The day started by meeting in the crew bar. There really isn't much to report about this part of the day, except that all of the gift shop employees took a million pictures of each other and Alexia, one half of a singing duo, has laryngitis.
We got on the bus and drove to our first stop, the House of the Virgin Mary. Or should I say, the Alleged House of the Virgin Mary. I didn't catch the full explanation since my earpiece was cutting in and out, but apparently in the 1700s, a German woman claimed she received an image in a dream that that site was where the Annunciation had happened. Again, I could only hear every other word, so I apologize for not giving you the full story. I am going to look this up on Wikipedia.

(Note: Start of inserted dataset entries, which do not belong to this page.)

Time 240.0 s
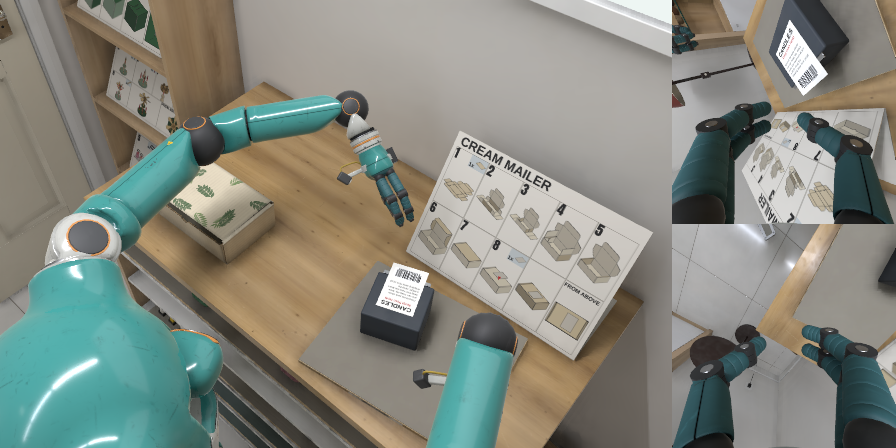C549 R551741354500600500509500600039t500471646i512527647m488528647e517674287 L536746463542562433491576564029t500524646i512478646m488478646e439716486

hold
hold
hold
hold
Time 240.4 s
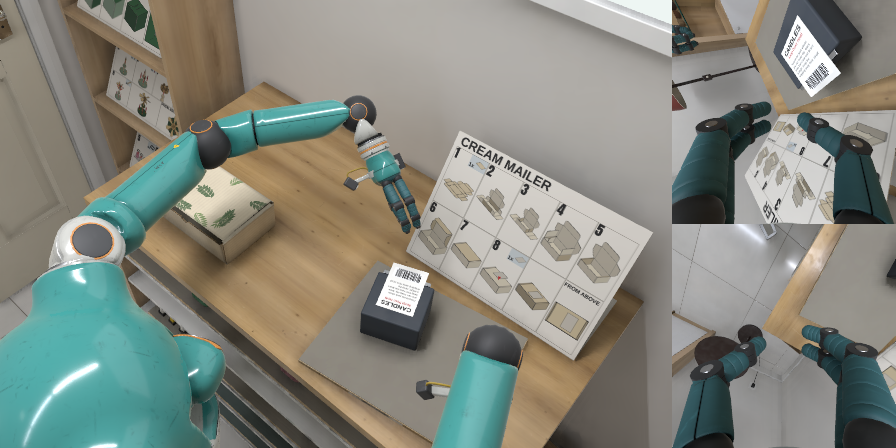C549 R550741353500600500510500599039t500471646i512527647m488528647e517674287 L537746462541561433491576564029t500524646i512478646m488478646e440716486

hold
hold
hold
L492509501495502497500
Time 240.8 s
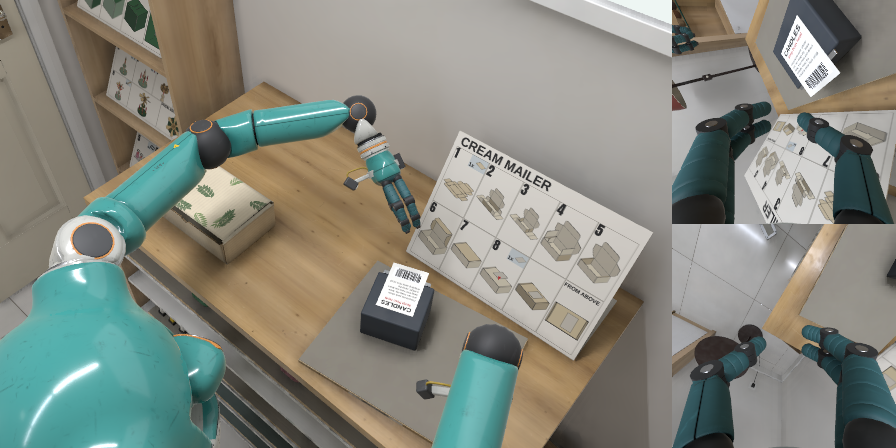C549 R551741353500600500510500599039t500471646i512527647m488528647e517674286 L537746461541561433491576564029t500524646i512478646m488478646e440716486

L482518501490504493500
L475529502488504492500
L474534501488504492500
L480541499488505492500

Okay, so I just checked out the Internet, and the house is supposedly where the Assumption happened, not the Annunciation, so that is a big difference. St. John is believed to have brought Mary to Ephesus after the crucifixion because it was a safe city, and here she supposedly passed her final years. Also, the German woman who had the visions was a nun named Sister Anne Catherine Emmerich who had never even been to Ephesus. A priest in the late 1800s found the site and realized it matched her descriptions, and that was backed up by the cultural tradition of many local villagers viewing the site as a shrine of Mary. The Catholic Church has not named it as such but they have named it a Holy Place and Pope Benedict visited here during his visit to Turkey last November (Beth informs me that there was a rosary from his visit on display, but I did not see it. I did, however, see a nun carrying a guitar walk around the site, and got excited that she was going to burst into a rousing rendition of "Dominique.")

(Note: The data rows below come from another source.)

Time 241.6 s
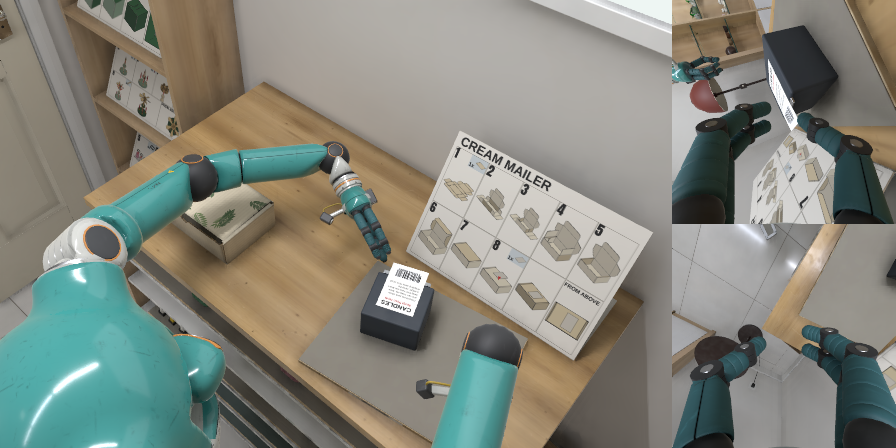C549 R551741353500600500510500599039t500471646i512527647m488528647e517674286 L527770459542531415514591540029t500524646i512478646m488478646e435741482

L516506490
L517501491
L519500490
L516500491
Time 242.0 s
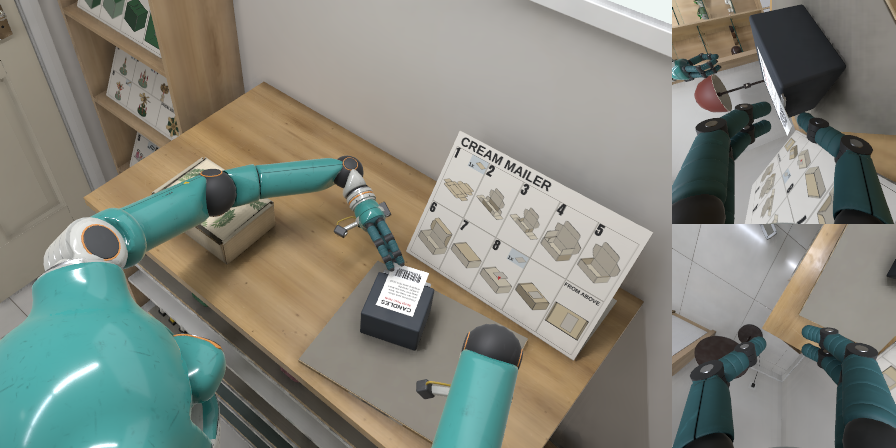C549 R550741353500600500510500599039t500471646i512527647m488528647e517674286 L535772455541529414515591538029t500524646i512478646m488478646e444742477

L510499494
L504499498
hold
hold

So all in all, it was a very enjoyable visit, although some people (aka Beth) were unimpressed by the site’s lack of historical veracity. I will continue the rest of the tour description in a later entry, for tomorrow, Brendan “Four Car Accidents Before His Eighteenth Birthday” is driving a scooter on Mykonos. Seems like a good idea.

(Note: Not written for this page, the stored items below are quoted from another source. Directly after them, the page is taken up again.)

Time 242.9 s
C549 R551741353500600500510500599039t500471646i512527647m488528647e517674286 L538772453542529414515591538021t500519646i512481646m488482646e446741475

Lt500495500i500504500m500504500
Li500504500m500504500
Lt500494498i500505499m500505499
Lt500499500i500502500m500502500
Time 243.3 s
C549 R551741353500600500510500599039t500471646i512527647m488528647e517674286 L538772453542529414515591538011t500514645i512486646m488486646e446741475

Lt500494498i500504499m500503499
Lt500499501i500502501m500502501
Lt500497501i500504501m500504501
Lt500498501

Saturday, September 15, 2007
Thursday, September 6, 2007
Penny
Beth and I got some sad news last week. Our dog Penny was hit by a car and killed in Wisconsin. It was tough news to get and made us feel far away from everyone that we loved. It was absolutely an accident and no one’s fault, and we felt awful that Beth’s parents had to be the ones to deal with everything and that we couldn’t be there with them.
Penny was the best dog. She forced us to go out and appreciate Colorado in a way that we wouldn’t have without her, and we had so many fun adventures in the too-short time we had with her. I don’t think there’s a way to talk about losing your dog that isn’t a cliché, but we really were so lucky to have her for the time that we did and we will miss her a whole lot.